Can any conformal mapping on a bounded multiply-connected domain be approximated by polynomials?

Question

Mergelyan's theorem states that a necessary condition for a function, which is analytic inside a compact set $X$ in the complex plane $\Bbb C$ and continuous on the boundary of $X$, to be uniformly approximated by polynomials is that the complement of $X$ in $\Bbb C$ is connected. I want to know that whether conformal mappings on $X$ have a similar property and whether they can always be uniformly approximated by polynomials. Thank you!

Answer 1

Let $\mathbb{CP}^1$ be the Riemannian sphere, $K \subseteq \mathbb{C}$ a compact set, and $\mathcal{H}(K)$ the family of holomorphic functions on $K$.

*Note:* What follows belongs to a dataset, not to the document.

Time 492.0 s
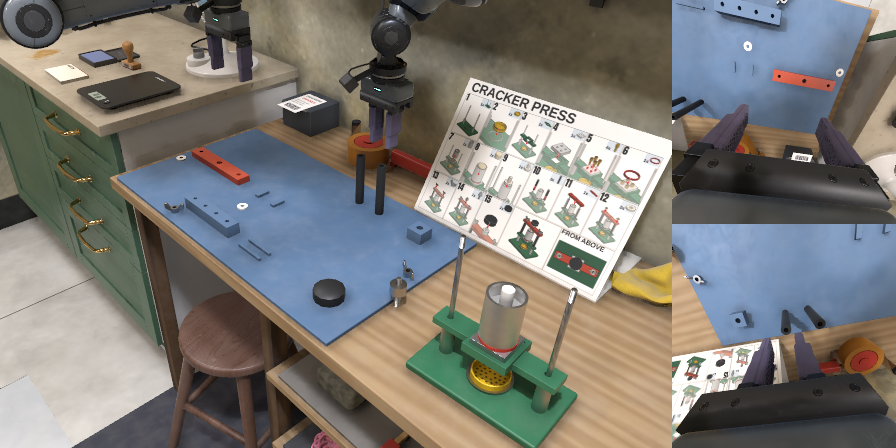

Let $E\subseteq \mathbb{CP}^1 \setminus K$ be a set (which will be the set of poles), and let $\mathcal{R}(E)$ be the set of rational functions with poles at $E$.

Runge's Theorem states that $\mathcal{R}(E)$ is dense in $\mathcal{H}(K)$ if, and only if, $E$ cuts every connected component of $\mathbb{CP}^1 \setminus K$.

*Here convergence is with some metric.

**The fact that $\mathcal{R}(E)$ is dense in $\mathcal{H}(K)$ implies that every holomorphic function $f \in \mathcal{H}(K)$ can be approximated by rational functions with poles at $E$.

If the complement of $K$ in $\mathbb{C}$ (or $\mathbb{CP}^1$) is connected, one can take $E =\{\infty\}$, which cuts the unique connected component of $\mathbb{CP}^1\setminus K$. By Runge's Theorem we obtain that every holomorphic function on $K$ can be approximated by rational functions with poles at $\{\infty\}$, i.e. polynomials.

Conformal mappings are holomorphic, so this also implies that you can approximate conformal mappings on $K$ by polynomials (and this approximation is the usual uniform convergence).